フランも悩んでいる。1人でもナディアを助けに行きたいが、さすがに単騎では難しいと分かっているのだ。

1人でもカステルに戻るか。ここでさらに時間をかけて人を集めるか。

フランの葛藤が手に取るようにわかる。

「依頼は……取り下げて」

「いいのですか?」

『フラン! まて! 1人で行くつもりじゃないだろうな!』

(……こうなったら、仕方ない)

『ダメだ!』

ナディアが指定した100人という数だが、それはフランの足止めを目的とした人数である。集まる訳がないと考えているんだろう。

だが、それだけではない。

フランが我慢できずに戻ってきてしまったとしても、冒険者を引き連れていれば生き延びることができるかもしれないと考えていたのだと思う。いわば、保険のようなものである。

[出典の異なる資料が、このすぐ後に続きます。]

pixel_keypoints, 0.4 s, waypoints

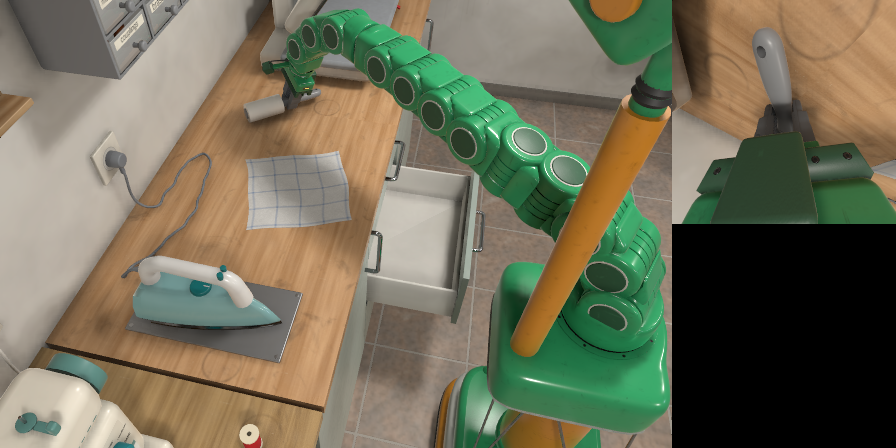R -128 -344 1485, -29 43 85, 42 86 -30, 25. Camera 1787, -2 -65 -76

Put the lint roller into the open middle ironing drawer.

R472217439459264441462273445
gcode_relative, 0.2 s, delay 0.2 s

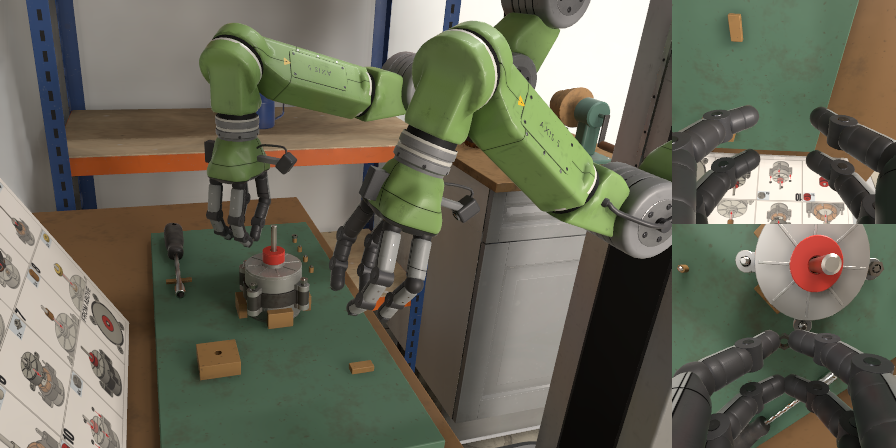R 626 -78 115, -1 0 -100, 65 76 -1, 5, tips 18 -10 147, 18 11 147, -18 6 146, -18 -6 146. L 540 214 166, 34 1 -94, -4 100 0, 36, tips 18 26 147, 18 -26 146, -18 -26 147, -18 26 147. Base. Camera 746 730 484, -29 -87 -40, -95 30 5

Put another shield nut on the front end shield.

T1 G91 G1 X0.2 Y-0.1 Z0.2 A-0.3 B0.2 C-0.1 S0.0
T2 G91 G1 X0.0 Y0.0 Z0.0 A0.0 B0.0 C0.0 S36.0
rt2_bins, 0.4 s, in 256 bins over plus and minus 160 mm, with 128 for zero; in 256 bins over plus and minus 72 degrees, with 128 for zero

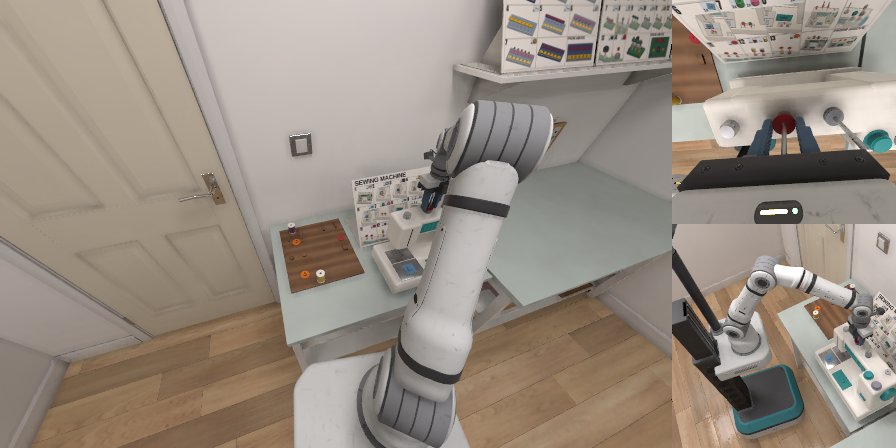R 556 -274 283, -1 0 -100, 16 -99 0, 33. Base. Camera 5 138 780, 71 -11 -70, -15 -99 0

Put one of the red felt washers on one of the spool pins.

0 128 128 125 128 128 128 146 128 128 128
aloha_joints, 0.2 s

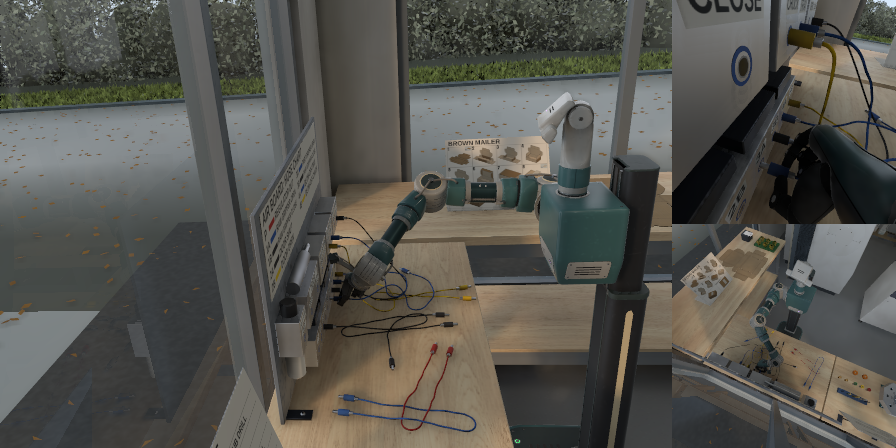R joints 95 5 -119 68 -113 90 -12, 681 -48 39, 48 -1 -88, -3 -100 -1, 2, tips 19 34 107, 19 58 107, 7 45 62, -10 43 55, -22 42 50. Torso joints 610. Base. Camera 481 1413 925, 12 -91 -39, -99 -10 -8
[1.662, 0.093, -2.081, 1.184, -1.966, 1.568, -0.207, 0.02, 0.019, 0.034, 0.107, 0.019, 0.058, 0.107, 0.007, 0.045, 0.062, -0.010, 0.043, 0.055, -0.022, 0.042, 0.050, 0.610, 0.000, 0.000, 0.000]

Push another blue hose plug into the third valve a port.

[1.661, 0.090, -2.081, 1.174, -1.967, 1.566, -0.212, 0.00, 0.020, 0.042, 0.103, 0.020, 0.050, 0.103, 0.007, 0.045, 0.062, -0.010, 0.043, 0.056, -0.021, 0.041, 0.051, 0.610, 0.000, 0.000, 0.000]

『抗魔の強さも分からないのに! 死にに行くようなもんだ! ナディアもそれが分かっているから、100人なんて依頼を出したんだぞ!』

「でも!」

やべ。フランが普通に叫んでしまった。

感情が抑えきれなかったのだろう。俺も、思わず言いすぎてしまった。

サブマスが目を白黒させているのが分かる。だが、フランの感情の昂ぶりはその程度で収まらなかった。

「このまま待ってても! 人が集まらないかもしれない! だったら、1人で今すぐに助けにいったほうがまし!」

結局こうなっちまったか……。正直、フランがこう言い出すことは覚悟はしていたんだ。

『……フラン。あのナディアが、死を覚悟するほどの相手なんだ。いくらフランでも……』

「ごめん。でも、私は、カステルに戻る」

フランの呟きに反応したのは、サブマスだ。自分に向けられた言葉だと思ったのだろう。

「フラン殿……。考え直してはいただけませんか? 抗魔の大群相手に1人では……」

「だったら、1人でなければ宜しいのか?」

サブマスがフランに考え直すように訴える中、突如第三者の声が割り込む。

誰か近づいてきているとは分かっていたが、野次馬だと思っていたぜ。まさか、依頼を受けてくれる冒険者か?

皆の視線が、ギルドの入り口に向く。そこにいたのは、見覚えのある男性たちだ。

「セギルーセル王国第三騎士団団長、ヤーギルエール。義によって、参上した」

それは、ノクタに向かう途中で助けた、騎士たちであった。